Guns and Rose
by Paul Beckman
She appeared to be swathed in her entire wardrobe, while sitting on a folding chair in front of a modest storefront on the Lower East Side, in front of two neon signs:
Fortunes Told.
Ask About Your Future.
I was slow walking the New York streets, seeing the sites, as I approached her. She stood and parted the curtain in the doorway and asked if I’d like to know what my future’s going to bring.
“Isn’t that something you should already know?” I asked, pointing at the neons.
She said, “The gun. Don’t you want to know about the gun?”
I patted my pants pocket and walked by.
“It’s worth ten dollars to know about the gun—don’t you think?”
I turned and followed her inside. She switched off the neon lights, locked the door, and pulled a curtain closed on another doorway, exhaling the smell of boiling cabbage, as she lit watermelon-scented candles around the room.
She pointed to the chairs around a small, round, wooden table. “The seat you pick will say a lot,” she said.
“In that case, why don’t you pick out the chair for me?”
“That’s not how it’s done,” she said. “My name’s Rose. What’s yours?”
“Shouldn’t you know that, also?”
“I don’t know what you’re calling yourself, but your birth name was Myron.”
“That’s the name I go by,” I lied.
“No it’s not,” she said and got up and took a cigar box from a bookshelf and said, “Put your gun in here, and I will tell you all you need to know.”
I took out the unloaded, rusty .22 caliber and left the bullets in my pocket.
She dimmed the lights, put both hands on the box, centered it on the table, and moved them over the box, as she hummed a song from Fiddler on the Roof.
“This is not a lucky gun. It was used to hold up several bodegas, and it wounded a policeman. This will only bring you bad luck, and you should have left it, when you saw it lying in the curb.”
Rose stood, indicating the reading was over. “I suggest you leave the gun here for me to dispose of, for you.”
I paid her the ten dollars and then lifted the top of the cigar box to get the .22. It was empty.
A large, mustachioed man entered the room, brushing the curtain away, and stood with a menacing look. He had a Bowie knife in his belt and the .22 in his hand.
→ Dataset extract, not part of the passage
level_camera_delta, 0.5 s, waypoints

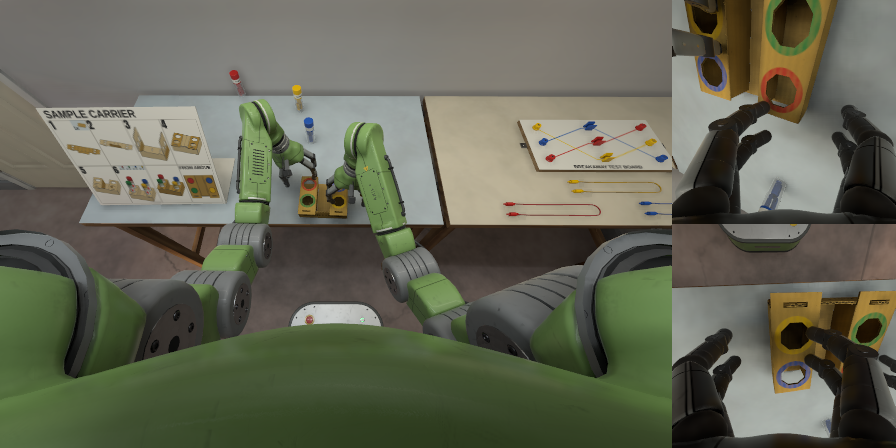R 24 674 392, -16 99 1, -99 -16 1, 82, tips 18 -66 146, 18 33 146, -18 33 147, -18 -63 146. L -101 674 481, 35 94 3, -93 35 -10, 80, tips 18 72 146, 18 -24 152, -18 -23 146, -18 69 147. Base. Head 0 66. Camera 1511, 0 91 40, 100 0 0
“I told you this was not a lucky gun,” she said. “Now give my husband all your money and your wallet.”
I did what I was told and backed to the shadows of the entry door, while reaching behind my back. “You were right, Rose, that’s not a lucky gun. It’s unloaded, but this 9mm is lucky and loaded.”
I pointed it at her and her husband and took my money and theirs.
Then I took the cigar box for good measure.